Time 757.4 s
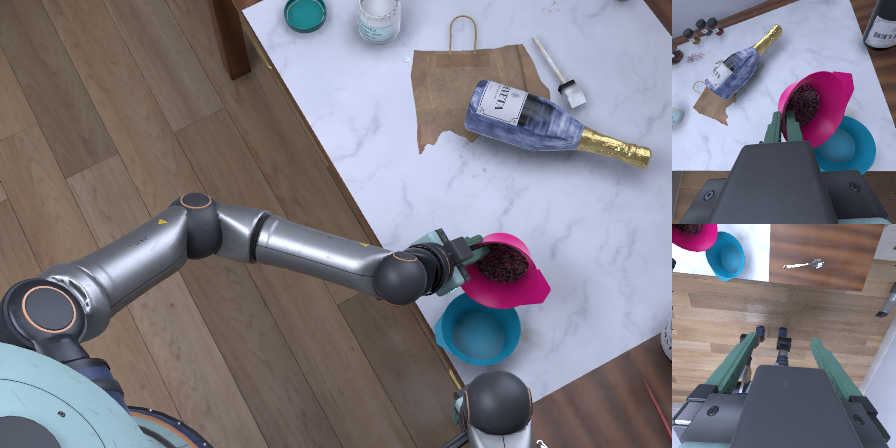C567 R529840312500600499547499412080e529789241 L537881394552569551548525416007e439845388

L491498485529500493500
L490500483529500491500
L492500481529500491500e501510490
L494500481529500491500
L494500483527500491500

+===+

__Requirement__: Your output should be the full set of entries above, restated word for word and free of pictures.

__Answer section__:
Time 757.4 s
C567 R529840312500600499547499412080e529789241 L537881394552569551548525416007e439845388

L491498485529500493500
L490500483529500491500
L492500481529500491500e501510490
L494500481529500491500
L494500483527500491500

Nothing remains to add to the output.